Re: EIA - Petroleum Status Report - July 29

Post by dan_s »

Raymond James

This week's petroleum inventories update was bullish relative to consensus. "Big Three" petroleum inventories (crude, gasoline, distillates — including SPR) drew by 9.5 MMBbls, versus consensus estimates calling for a draw of 3.2 MMBbls and a seasonal draw of 1.0 MMBbls. Turning to crude, total inventories fell 10.6 MMBbls (including the SPR), versus consensus calling for a draw of 1.2 MMBbls and a normal seasonal draw of 0.8 MMBbls. Refinery utilization rose to 79.5% from 77.9% last week. Total petroleum imports were 7.3 MMBbls per day, down from last week’s 7.9 MMBbls per day. Total petroleum product demand increased 8.2% after last week’s 4.5% decrease. On a four-week moving average basis, there is a 13.2% y/y decrease in total demand.

Throughout June and July, WTI prices have been in a trading range around the $40/Bbl level amid mixed signals on the pace of global economic recovery. Price-driven production shut-ins in the U.S. and elsewhere are minimal at this point, while indications from the recent OPEC+ meeting suggest the group will be disciplined in bringing production back online. COVID-related disruptions in transportation and economic activity have largely subsided, but as shown by headlines over the past month from around the world, there are more instances of governments reversing the reopening process via “lockdowns 2.0”, as well as stricter travel rules.
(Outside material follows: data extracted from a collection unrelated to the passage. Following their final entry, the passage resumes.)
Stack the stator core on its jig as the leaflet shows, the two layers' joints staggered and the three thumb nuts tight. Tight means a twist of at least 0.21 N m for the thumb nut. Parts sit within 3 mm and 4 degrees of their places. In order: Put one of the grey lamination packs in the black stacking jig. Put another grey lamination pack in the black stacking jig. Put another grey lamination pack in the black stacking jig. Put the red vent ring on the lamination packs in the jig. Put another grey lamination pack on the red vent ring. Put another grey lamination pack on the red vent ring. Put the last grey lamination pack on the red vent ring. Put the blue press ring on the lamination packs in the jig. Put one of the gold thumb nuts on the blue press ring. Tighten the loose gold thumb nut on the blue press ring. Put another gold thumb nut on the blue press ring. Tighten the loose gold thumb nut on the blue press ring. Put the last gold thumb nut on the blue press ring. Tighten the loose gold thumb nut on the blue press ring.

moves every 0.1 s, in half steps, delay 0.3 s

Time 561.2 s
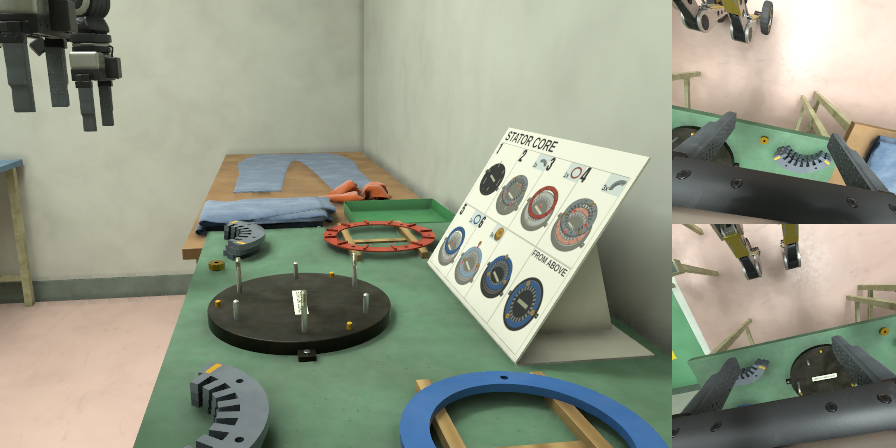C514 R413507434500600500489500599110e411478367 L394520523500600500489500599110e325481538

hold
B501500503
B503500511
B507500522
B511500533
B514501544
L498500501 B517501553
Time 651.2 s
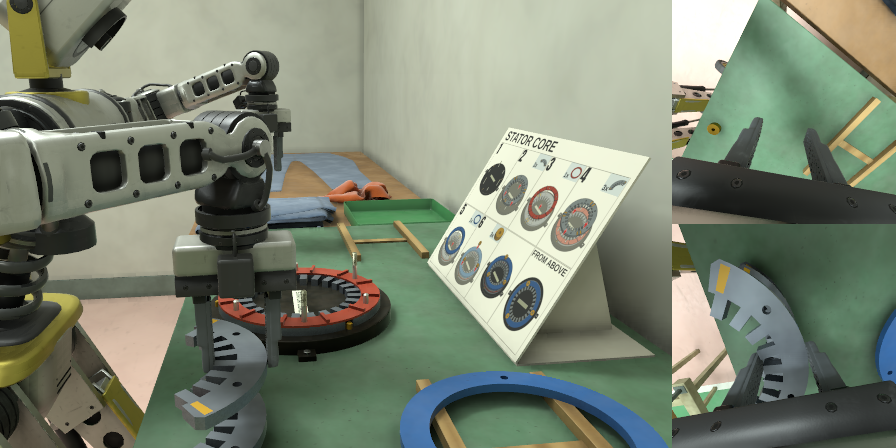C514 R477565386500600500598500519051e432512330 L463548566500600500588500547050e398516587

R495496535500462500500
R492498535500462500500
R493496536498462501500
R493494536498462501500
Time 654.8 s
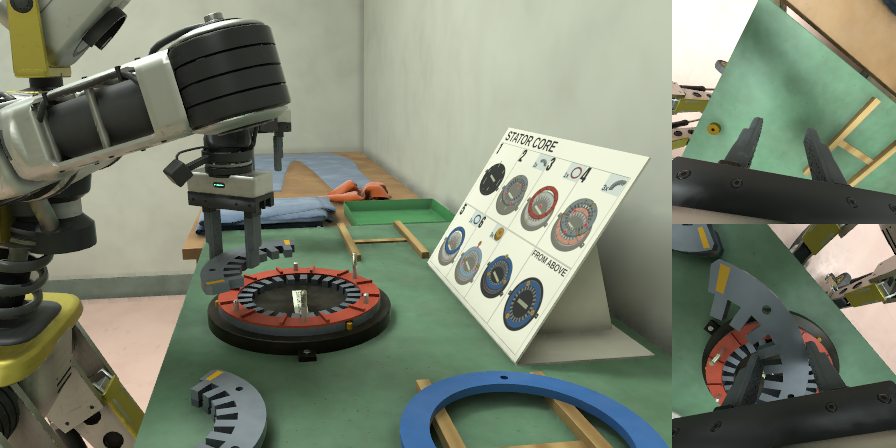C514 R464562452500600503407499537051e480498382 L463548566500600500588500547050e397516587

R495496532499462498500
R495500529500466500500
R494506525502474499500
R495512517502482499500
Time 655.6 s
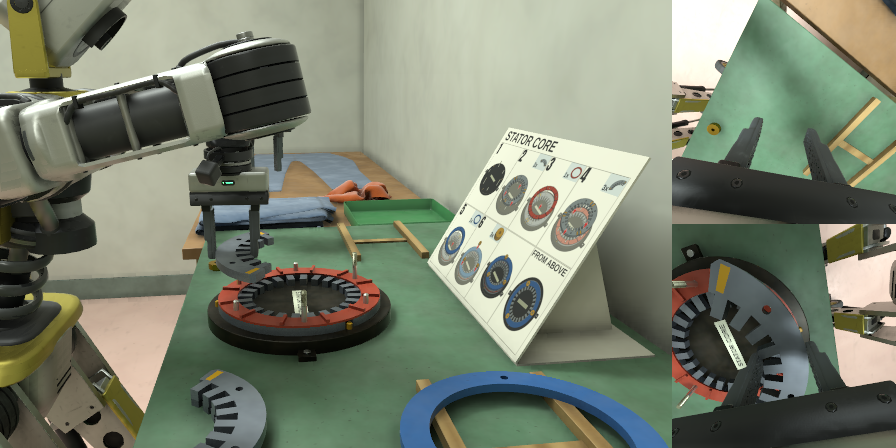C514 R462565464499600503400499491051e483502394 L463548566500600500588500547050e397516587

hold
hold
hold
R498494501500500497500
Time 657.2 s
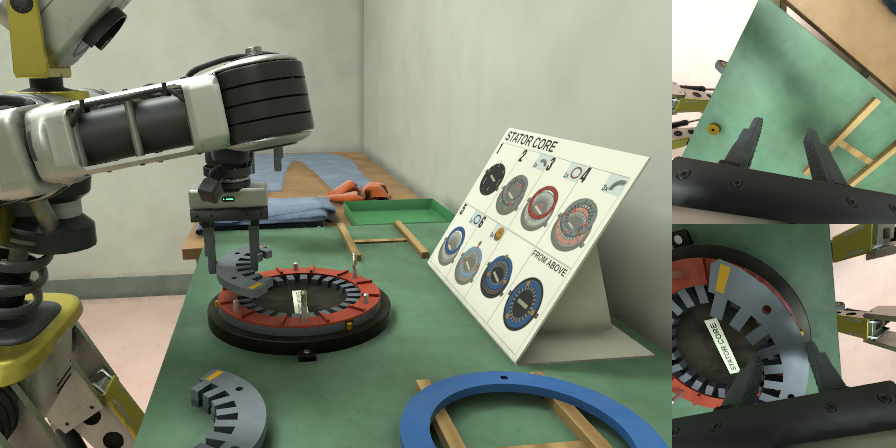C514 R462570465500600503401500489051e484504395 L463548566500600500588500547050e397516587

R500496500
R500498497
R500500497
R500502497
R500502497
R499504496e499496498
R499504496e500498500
Having been tracking economic reopening policies in 85 countries, here is the key data point: of the 4.37 billion people who have been under a lockdown at some point since January, 3.55 billion (81%) live in jurisdictions that have concluded their reopening, which we define as everything up to and including all retail and restaurants dine-in. This is down from the peak level of 89% in early July. As problematic as the current COVID headlines are, we are more concerned about impact on demand from a “second wave” this coming winter in the Northern Hemisphere. The 12-month futures strip is at $42.19/Bbl for WTI and $45.08/Bbl for Brent, exhibiting a nearly flat profile.